Every institution that onboards clients across more than one jurisdiction has lived the same problem. Every new regime means a new rulebook, a new risk matrix, a new form library, a new set of local requirements. By the time you’re in 3 or 4 jurisdictions, your compliance function is not one function — it is several functions wearing the same T-shirt, each quietly running its own variant of the same work.
That is the status quo we built Tarth to answer. One platform. One workflow. Configurable by you, end to end, to every regulatory context your institution operates in — with no custom development, no engineering tickets, and no waiting on a vendor to catch up to your jurisdiction.
Configured by you, not by us
Tarth is not a platform we pre-configure for each jurisdiction. It is a platform that you configure — because configurability is the point.
For each jurisdiction, you shape:
- The rulebook — load the clauses and logic that apply
- The risk matrix — weightings, tiers, thresholds
- The client classification logic — including things like minimum-net-wealth thresholds, investor categorisation, and any jurisdiction-specific classification rules
- The screening configuration — lists, PEP rules, adverse media scope, disposition workflows
- The document requirements — what needs to be collected, in what form, for which client type
- The forms — the ones sent to the client, the ones kept on file
- The recommendation logic — how a risk rating maps to a recommended action
Every configuration can be saved as a group — a full jurisdiction profile — and tagged to the clients it applies to.
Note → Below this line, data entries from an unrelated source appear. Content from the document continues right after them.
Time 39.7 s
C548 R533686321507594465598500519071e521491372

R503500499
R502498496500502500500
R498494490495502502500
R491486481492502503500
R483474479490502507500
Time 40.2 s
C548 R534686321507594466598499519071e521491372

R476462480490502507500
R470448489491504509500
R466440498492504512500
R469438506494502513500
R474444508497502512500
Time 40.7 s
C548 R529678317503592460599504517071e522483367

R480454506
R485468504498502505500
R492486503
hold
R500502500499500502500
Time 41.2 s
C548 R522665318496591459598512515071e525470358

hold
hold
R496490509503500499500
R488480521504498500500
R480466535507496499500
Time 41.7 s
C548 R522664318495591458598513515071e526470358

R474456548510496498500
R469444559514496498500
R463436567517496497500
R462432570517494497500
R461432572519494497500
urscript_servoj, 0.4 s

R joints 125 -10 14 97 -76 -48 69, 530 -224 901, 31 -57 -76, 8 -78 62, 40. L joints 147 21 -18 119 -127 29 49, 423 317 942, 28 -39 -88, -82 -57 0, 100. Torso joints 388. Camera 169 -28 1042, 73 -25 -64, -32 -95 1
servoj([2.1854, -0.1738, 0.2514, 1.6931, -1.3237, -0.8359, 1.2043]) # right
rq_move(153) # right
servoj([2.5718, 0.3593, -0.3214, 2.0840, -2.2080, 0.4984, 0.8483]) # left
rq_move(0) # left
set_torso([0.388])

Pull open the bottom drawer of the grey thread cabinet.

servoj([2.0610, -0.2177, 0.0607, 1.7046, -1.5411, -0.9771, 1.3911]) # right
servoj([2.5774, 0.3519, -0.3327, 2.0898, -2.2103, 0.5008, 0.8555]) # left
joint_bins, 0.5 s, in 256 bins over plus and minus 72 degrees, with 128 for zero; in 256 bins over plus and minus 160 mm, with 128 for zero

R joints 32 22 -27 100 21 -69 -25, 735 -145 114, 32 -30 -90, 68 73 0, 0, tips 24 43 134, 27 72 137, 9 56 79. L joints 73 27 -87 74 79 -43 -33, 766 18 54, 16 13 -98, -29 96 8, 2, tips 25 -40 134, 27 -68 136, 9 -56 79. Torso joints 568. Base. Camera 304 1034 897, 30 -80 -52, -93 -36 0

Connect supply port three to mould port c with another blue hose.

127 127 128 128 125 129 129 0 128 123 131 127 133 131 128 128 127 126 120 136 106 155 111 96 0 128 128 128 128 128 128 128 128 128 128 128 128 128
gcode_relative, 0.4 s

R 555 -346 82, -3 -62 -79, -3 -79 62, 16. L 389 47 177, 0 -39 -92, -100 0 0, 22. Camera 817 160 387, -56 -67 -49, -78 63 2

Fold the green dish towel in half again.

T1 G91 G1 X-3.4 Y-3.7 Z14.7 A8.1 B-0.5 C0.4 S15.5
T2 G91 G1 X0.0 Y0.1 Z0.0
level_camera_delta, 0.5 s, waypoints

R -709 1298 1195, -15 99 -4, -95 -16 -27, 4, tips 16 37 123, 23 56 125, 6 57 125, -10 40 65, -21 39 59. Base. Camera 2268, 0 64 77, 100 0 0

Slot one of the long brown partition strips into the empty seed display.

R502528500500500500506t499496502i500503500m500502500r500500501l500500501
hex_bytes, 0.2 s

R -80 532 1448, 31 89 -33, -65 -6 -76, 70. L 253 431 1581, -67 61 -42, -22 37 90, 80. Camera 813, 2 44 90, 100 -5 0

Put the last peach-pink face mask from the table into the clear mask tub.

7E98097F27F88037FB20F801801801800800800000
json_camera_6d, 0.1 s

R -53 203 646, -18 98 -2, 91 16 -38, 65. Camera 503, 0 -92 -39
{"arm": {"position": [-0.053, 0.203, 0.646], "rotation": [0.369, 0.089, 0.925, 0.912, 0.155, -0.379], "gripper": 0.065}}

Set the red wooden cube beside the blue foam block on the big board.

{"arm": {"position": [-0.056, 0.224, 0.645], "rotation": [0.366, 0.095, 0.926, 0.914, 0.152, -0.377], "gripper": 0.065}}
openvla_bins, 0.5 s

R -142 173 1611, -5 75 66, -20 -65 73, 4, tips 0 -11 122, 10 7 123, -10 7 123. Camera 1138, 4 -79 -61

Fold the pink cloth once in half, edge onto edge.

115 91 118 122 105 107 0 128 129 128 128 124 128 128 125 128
An institution running in ADGM and DIFC has 2 groups. Add Cayman, and there are 3. Add BVI and the UK, and there are 5. One tool. Five saved groups. Every client tagged to the right one.
What this looks like per jurisdiction
The examples below are illustrative. They describe the kinds of configurations an institution might build on Tarth, not a regulatory recommendation. Configurations should always reflect your own compliance team’s interpretation of the rulebook in force.
ADGM (UAE)
Configure Tarth to the FSRA framework — client classification under the FSRA Conduct of Business rules, including a configurable proof-of-net-wealth threshold for professional client eligibility. CDD and EDD thresholds set to the FSRA AML module. Sanctions screening aligned to the UAE consolidated list alongside the UN and OFAC lists FSRA expects. Proof-of-address and UBO requirements per FSRA guidance. Save it as the ADGM group. Tag every ADGM client to it.
DIFC (UAE)
Configure Tarth to the DFSA framework — the DFSA Conduct of Business module, the DFSA AML rulebook, the specific client categorisation logic DFSA runs, and the screening scope DFSA expects. The workflow the DIFC team sees is identical to the ADGM team’s. The saved group underneath is different.
Cayman (CIMA)
Configure Tarth to the CIMA AML Regulations: know-your-investor requirements for mutual funds and private funds, beneficial ownership under the Beneficial Ownership Transparency Act, the specific PEP treatment CIMA expects, and the sanctions scope CIMA-supervised entities are expected to run. Save it as the Cayman group. Tag every Cayman fund to it.
BVI (FSC)
Configure Tarth to the BVI FSC AML framework, VIRRGIN beneficial ownership filing alignment, and the economic substance considerations BVI clients carry. Same workflow, BVI group underneath.
The UK (FCA)
Configure Tarth to FCA expectations — the Money Laundering Regulations 2017, JMLSG guidance, the FCA’s financial crime rulebook, the CDD and EDD thresholds UK firms are expected to apply, and the sanctions scope including the UK OFSI consolidated list. Save it as the UK group. Tag every UK client to it.
Without rebuilding. Without custom development.
This is the part that matters most. When your institution adds a new jurisdiction — a new fund in Cayman, a new entity in BVI, a UK arm — nothing gets rebuilt. No engineering ticket. No vendor escalation. No waiting. You configure a new group on the platform you already have, save it, tag the relevant clients to it, and the AI KYC agent executes against it from the next onboarding forward.
Configuration is self-serve. It sits in the compliance function, not in a vendor contract.
Why this matters
Institutions scale. New jurisdictions come with new funds, new entities, new markets. If every new jurisdiction means a new tool, a new implementation, a new team variant, scaling is slow and painful — and the compliance team pays the cost in rework.
A self-serve, configurable platform removes that tax. You scale across jurisdictions on your own terms. You own the configuration. You own the rulebook. You own the speed at which new jurisdictions get stood up.
Tarth is jurisdiction-agnostic by design, configurable per jurisdiction by your team, scalable across as many regulatory contexts as your institution operates in. Five jurisdictions today. Ten tomorrow. The workflow stays constant. The team stays intact. The onboarding file at the end of each one is built to the standard of the regulator that will read it.
That is what we built. That is what is running today.